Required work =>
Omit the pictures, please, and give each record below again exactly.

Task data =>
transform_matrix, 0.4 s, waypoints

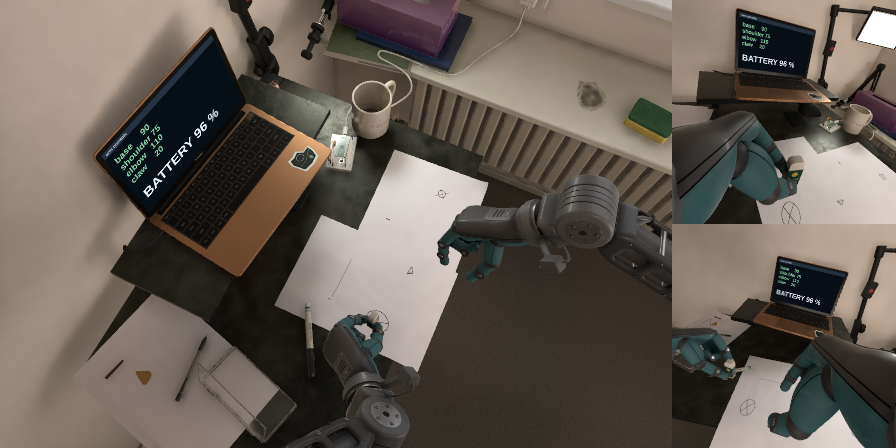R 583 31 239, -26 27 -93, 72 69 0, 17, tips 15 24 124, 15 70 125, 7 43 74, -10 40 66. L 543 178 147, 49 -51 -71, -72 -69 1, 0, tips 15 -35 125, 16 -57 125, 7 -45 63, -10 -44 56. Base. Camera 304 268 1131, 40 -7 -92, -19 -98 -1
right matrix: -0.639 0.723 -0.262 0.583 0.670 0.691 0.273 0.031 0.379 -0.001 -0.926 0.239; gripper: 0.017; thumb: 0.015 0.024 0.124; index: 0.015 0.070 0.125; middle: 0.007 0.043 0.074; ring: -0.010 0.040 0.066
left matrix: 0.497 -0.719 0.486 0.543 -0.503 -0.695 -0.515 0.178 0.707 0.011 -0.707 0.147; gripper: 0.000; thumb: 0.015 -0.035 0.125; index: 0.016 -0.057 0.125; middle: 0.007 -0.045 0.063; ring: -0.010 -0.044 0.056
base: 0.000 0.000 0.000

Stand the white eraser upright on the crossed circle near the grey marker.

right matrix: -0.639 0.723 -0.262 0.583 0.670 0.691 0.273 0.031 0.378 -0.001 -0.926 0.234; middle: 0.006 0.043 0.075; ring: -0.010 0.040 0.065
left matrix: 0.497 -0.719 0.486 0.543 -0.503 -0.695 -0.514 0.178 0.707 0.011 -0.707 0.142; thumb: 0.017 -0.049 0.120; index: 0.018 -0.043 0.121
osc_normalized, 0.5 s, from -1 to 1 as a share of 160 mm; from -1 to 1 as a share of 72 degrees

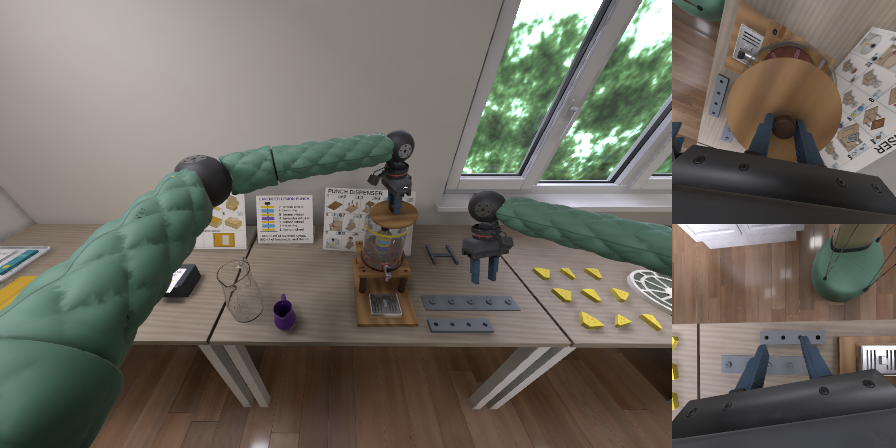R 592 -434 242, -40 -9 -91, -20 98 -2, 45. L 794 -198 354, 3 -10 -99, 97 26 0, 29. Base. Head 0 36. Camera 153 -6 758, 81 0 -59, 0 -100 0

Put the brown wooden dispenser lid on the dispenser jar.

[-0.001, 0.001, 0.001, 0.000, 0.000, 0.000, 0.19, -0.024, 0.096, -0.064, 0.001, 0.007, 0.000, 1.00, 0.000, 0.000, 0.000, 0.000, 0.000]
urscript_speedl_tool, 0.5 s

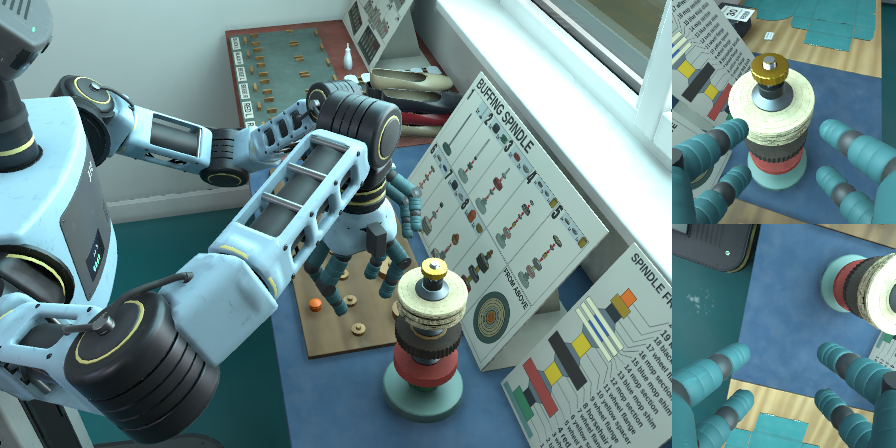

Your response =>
transform_matrix, 0.4 s, waypoints

R 583 31 239, -26 27 -93, 72 69 0, 17, tips 15 24 124, 15 70 125, 7 43 74, -10 40 66. L 543 178 147, 49 -51 -71, -72 -69 1, 0, tips 15 -35 125, 16 -57 125, 7 -45 63, -10 -44 56. Base. Camera 304 268 1131, 40 -7 -92, -19 -98 -1
right matrix: -0.639 0.723 -0.262 0.583 0.670 0.691 0.273 0.031 0.379 -0.001 -0.926 0.239; gripper: 0.017; thumb: 0.015 0.024 0.124; index: 0.015 0.070 0.125; middle: 0.007 0.043 0.074; ring: -0.010 0.040 0.066
left matrix: 0.497 -0.719 0.486 0.543 -0.503 -0.695 -0.515 0.178 0.707 0.011 -0.707 0.147; gripper: 0.000; thumb: 0.015 -0.035 0.125; index: 0.016 -0.057 0.125; middle: 0.007 -0.045 0.063; ring: -0.010 -0.044 0.056
base: 0.000 0.000 0.000

Stand the white eraser upright on the crossed circle near the grey marker.

right matrix: -0.639 0.723 -0.262 0.583 0.670 0.691 0.273 0.031 0.378 -0.001 -0.926 0.234; middle: 0.006 0.043 0.075; ring: -0.010 0.040 0.065
left matrix: 0.497 -0.719 0.486 0.543 -0.503 -0.695 -0.514 0.178 0.707 0.011 -0.707 0.142; thumb: 0.017 -0.049 0.120; index: 0.018 -0.043 0.121
osc_normalized, 0.5 s, from -1 to 1 as a share of 160 mm; from -1 to 1 as a share of 72 degrees

R 592 -434 242, -40 -9 -91, -20 98 -2, 45. L 794 -198 354, 3 -10 -99, 97 26 0, 29. Base. Head 0 36. Camera 153 -6 758, 81 0 -59, 0 -100 0

Put the brown wooden dispenser lid on the dispenser jar.

[-0.001, 0.001, 0.001, 0.000, 0.000, 0.000, 0.19, -0.024, 0.096, -0.064, 0.001, 0.007, 0.000, 1.00, 0.000, 0.000, 0.000, 0.000, 0.000]
urscript_speedl_tool, 0.5 s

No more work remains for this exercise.